Aus diesem kurzen Stück Filmgeschichte, wird die didaktische Funktion einer Metapher verdeutlicht. Doch darüber hinaus gibt es viel mehr über die Meta­phorik zu sagen. Wie bereits oben erwähnt, bildet sie ein schweres Gewicht innerhalb der Sprachphilosophie. Um diese Gewichtung zu verdeutlichen, stellt dieser Aufsatz drei grundlegende Fragestellungen zur Metaphorik. Zunächst wird nach dem Grund gesucht für einen Metapherneinsatz (Stichwort Sprach- not). Darauf folgend wird der Frage nachgegangen, was letztendlich passiert, wenn eine Metapher gebraucht wird (Stichwort Denk- und Sprachräume)? Und zu guter letzt stellt sich die Frage, wie Metaphern einen Eingang in unseren Sprachgebrauch finden (Stichwort: Gelingen, Akzeptanz, Durchsetzen).

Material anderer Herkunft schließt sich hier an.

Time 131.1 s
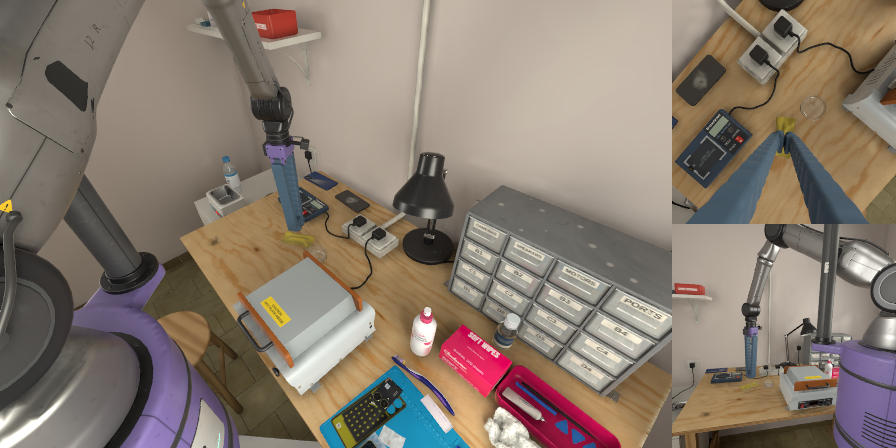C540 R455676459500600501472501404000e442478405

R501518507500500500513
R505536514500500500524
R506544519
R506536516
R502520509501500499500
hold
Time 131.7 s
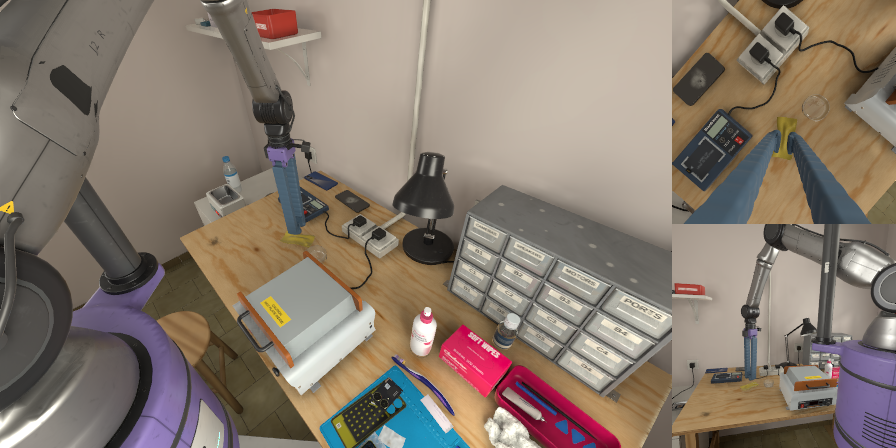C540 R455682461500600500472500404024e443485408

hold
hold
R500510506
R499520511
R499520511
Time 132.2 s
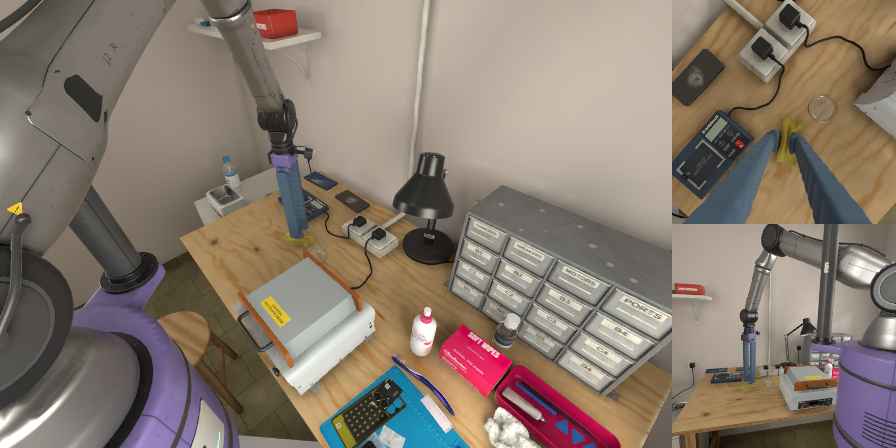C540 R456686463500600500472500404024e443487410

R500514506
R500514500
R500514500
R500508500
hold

Um diese Fragen beantworten zu können, bedient sich dieser Text den Gedan­ken von Donald Davidson, Nelson Goodman und Friedrich Nietzsche. Letzte­rer sah in Metaphern hauptsächlich ein Wahrheitsverständnis, denn „die Gesetz­gebung der Sprache gibt auch die ersten Gesetz der WahrheitN Und für ihn war, bezo­gen auf den Text, die Wahrheit „ein bewegliches Heer von Metaphern, [...] eine Summe von menschlichen Relationen, die, poetisch und rhetorisch gesteigert, übertragen, geschmückt[1] wurden, und die nach langem Gebrauch einem Volke fest, kanonisch und verbindlich dün­ken'"[2]. Anders ausgedrückt heißt dies, dass alle Begriffe in ihrem Ursprung auf Metaphern zurückgehen. Begriffe sind somit nichts anderes als hart und starr gewordene Metaphern, bei denen man einfach vergessen hat, dass es im Grun­de nur Metaphern sind. Nietzsche legt diese These jedoch „metaphorischer“ dar: „Die Wahrheiten sind Illusionen, von denen man vergessen hat;, dass sie welche sind, Metaphern, die abgenutzt und sinnlich kraftlos geworden sind, Münzen, die ihr Bild verlo­ren haben und nun als Metall, nicht mehr als Münzen, in Betracht kommen“.[3]

Goodman, einer der wichtigsten analytischen Philosophen des 20. Jahrhun­derts, wird in Zusammenhang zu Nietzsche erwähnt, da seine Gedanken wie ein Katalysator beim Nachvollziehen von Nietzsches These wirkt. So sah auch Goodman in der Metaphorik einen Prozess ablaufen, der auf eine Verblassung bzw. Erstarrung ihrer hinausläuft. An diesem Punkt ist er sich einig mit Niet­zsche und seinem „Hart- und Starrwerden einer ursprünglichen in hitziger Flüssigkeit aus tiem Urvermögen menschlicher Phantasie hervorströmenden Bildermasse“[4]. Goodman jedoch beschränkt sich in seiner Analyse auf Metaphern des alltäglichen Le­bens[5]. Poetische Metaphern, die für ihn einen Spezialfall darstellen, sind zu kompliziert in ihrer Funktionsweise. Alltägliche Metaphern eignen sich für eine Analyse besser. Diese Alltagsmetaphern sind einerseits zugänglicher, durch ih­ren höheren Verbreitungsgrad und andererseits finden diese Metaphern auch Anwendung innerhalb der Wissenschaften. Zur Veranschaulichung kann die Metapher von Leonardo da Vinci „das menschliche Auge ist das Fenster der menschlichen Seele“ der poetischen Metapher von Celan „die schwarze Milch der Frühe“ gegenüber gestellt werden. Erstere Metapher beherbergt einen besseren Zugang, da jedem Menschen wohl klar sein wird, dass Fenster eher an Häusern zu finden sind, als am menschlichen Körper. Diese zwei Dinge, Fenster und das menschliche Auge, werden hier so provokativ gleichgesetzt, dass es in der Regel klar ist, dass es sich hierbei um eine Metapher handeln muss. Die zweite Metapher, Celans „schwarze Milch der Frühe“, beherbergt keine solche offensicht­liche Gleichsetzung. Zudem wird ein Zugang zu ihr dadurch erschwert, dass Celan sie in einer rhetorischen Figur, einem Oxymoron, gekleidet hat.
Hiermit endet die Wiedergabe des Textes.